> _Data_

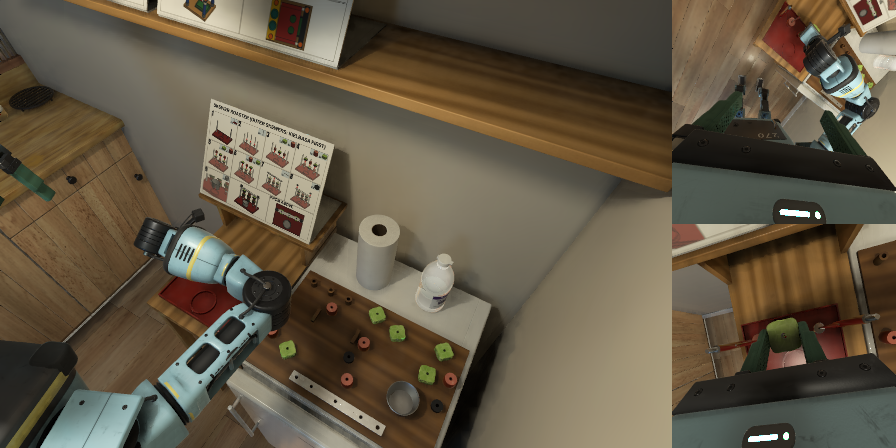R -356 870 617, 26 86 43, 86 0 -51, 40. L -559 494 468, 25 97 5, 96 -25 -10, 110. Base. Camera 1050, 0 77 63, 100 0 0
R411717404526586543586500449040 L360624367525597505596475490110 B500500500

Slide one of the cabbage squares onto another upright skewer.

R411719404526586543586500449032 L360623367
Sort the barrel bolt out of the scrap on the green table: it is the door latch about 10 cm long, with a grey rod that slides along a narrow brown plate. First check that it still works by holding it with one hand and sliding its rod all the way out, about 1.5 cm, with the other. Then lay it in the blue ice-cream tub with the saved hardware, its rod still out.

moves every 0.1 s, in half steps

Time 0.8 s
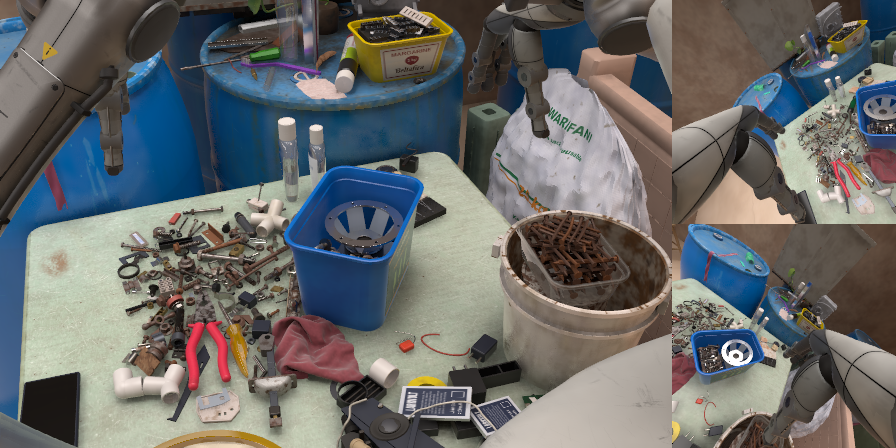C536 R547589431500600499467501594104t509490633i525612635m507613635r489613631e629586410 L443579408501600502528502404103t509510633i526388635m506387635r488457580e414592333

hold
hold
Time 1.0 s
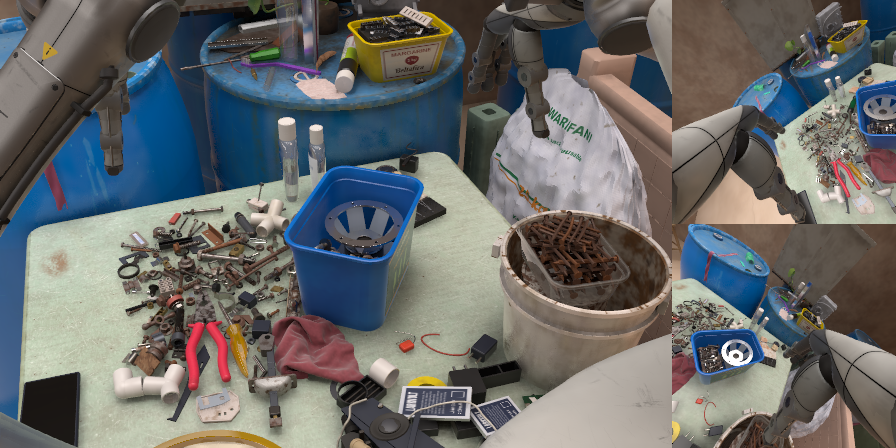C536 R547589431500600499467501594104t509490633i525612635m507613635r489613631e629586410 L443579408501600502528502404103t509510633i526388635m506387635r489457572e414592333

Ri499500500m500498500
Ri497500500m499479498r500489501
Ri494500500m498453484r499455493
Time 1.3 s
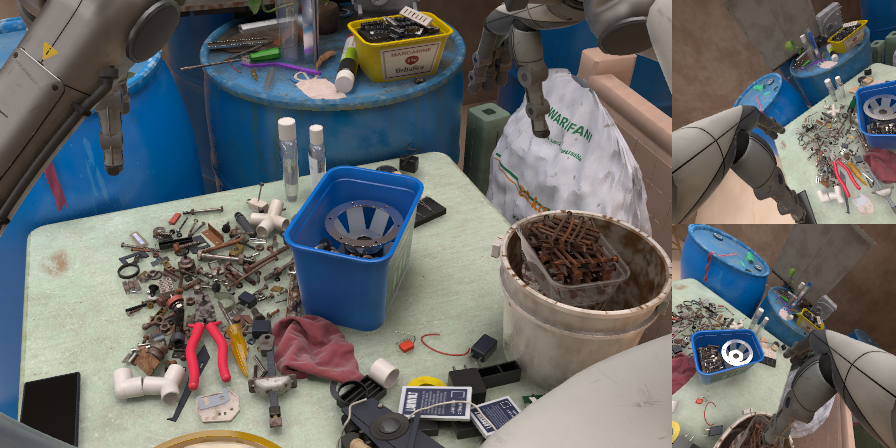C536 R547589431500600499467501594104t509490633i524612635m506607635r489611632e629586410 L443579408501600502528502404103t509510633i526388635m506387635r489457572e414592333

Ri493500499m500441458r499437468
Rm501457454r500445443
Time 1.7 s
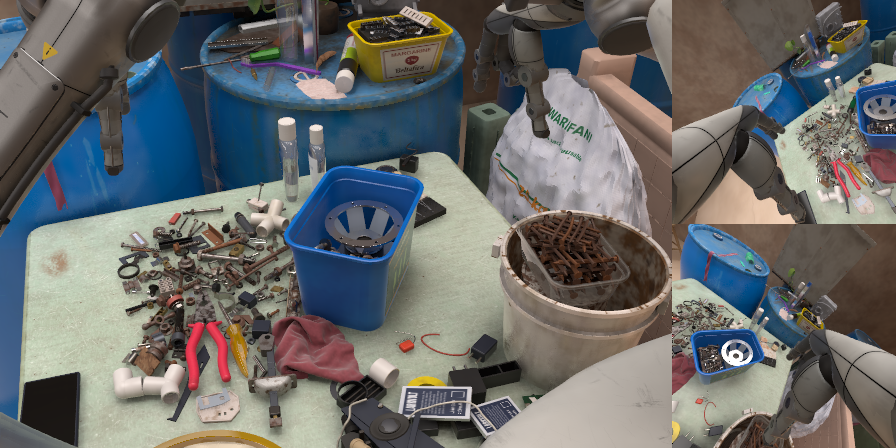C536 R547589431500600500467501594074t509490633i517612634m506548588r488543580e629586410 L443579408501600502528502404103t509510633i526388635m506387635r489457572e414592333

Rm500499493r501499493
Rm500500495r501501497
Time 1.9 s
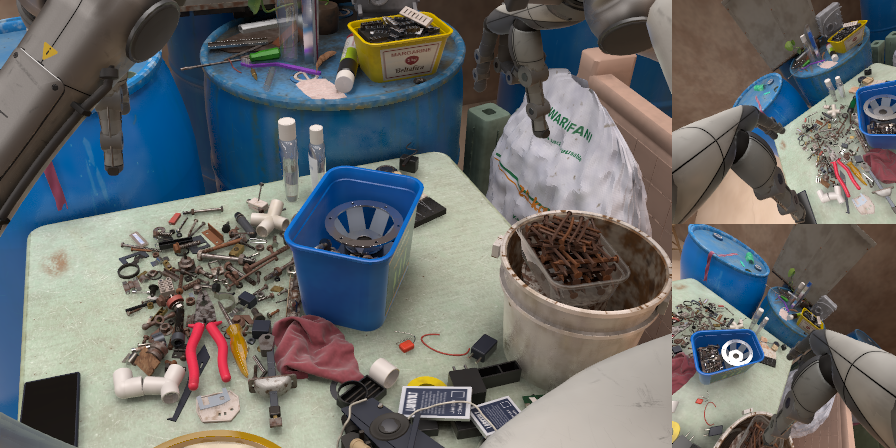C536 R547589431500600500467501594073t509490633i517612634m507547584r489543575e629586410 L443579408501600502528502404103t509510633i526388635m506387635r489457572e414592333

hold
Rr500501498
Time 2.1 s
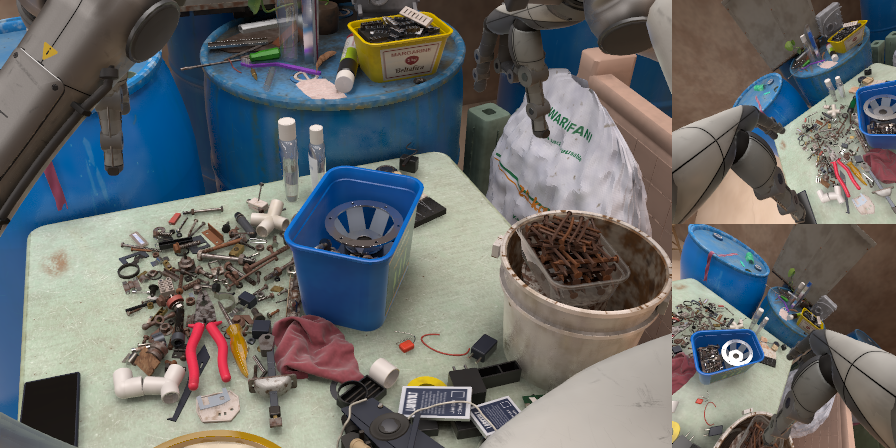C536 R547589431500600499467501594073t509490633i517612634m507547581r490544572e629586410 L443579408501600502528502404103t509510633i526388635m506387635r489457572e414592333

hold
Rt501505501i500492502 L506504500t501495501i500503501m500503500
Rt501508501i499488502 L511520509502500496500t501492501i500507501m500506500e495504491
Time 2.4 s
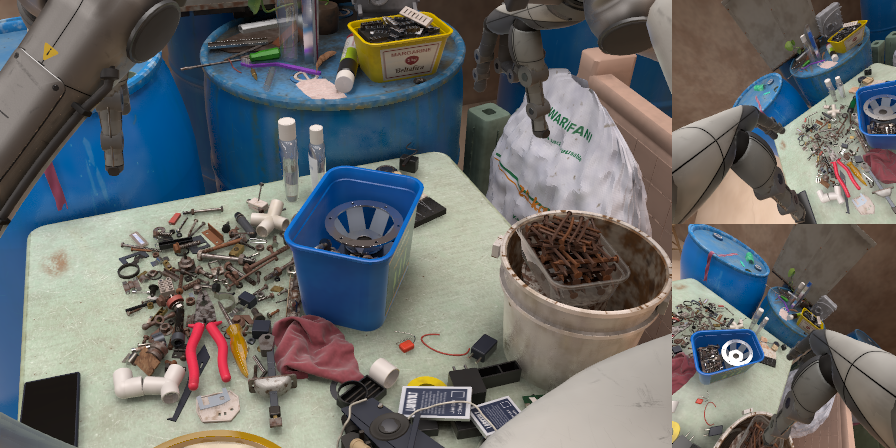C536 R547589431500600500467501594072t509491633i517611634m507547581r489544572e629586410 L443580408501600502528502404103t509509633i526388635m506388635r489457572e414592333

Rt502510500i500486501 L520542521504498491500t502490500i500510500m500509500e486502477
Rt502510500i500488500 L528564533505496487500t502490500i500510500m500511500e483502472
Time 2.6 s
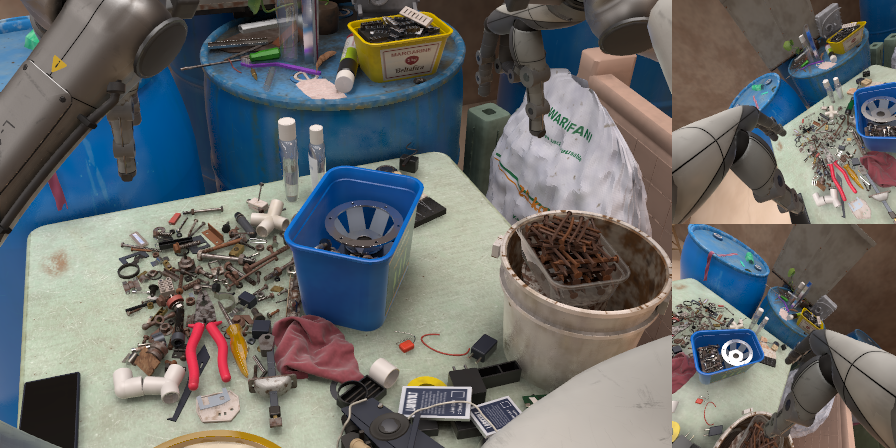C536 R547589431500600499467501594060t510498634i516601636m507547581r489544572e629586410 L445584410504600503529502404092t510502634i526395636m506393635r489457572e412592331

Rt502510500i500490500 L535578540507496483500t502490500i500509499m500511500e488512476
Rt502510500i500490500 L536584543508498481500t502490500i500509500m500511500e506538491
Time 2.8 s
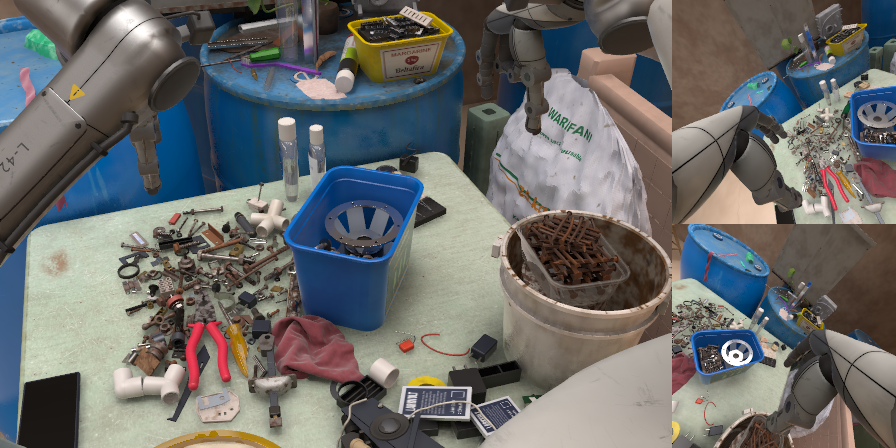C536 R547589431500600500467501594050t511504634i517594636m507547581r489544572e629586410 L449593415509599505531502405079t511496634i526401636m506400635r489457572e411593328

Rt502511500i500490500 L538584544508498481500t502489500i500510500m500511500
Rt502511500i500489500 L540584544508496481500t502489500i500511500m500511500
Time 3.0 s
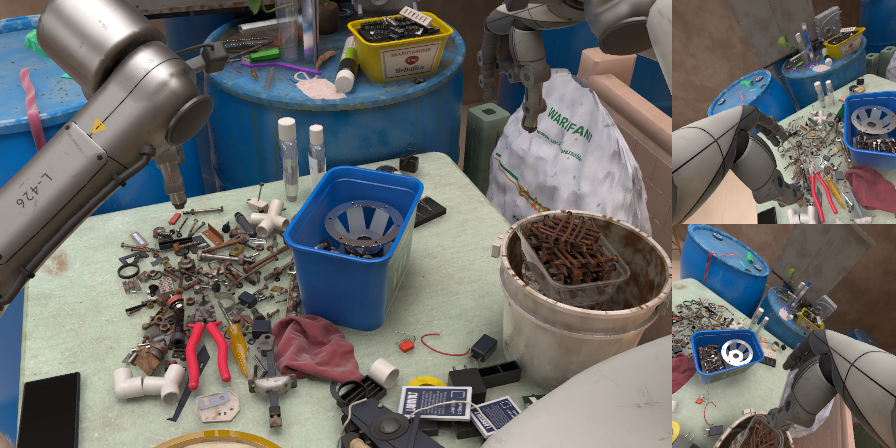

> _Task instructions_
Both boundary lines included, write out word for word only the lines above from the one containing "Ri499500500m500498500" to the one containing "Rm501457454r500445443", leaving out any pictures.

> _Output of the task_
Ri499500500m500498500
Ri497500500m499479498r500489501
Ri494500500m498453484r499455493
Time 1.3 s
C536 R547589431500600499467501594104t509490633i524612635m506607635r489611632e629586410 L443579408501600502528502404103t509510633i526388635m506387635r489457572e414592333

Ri493500499m500441458r499437468
Rm501457454r500445443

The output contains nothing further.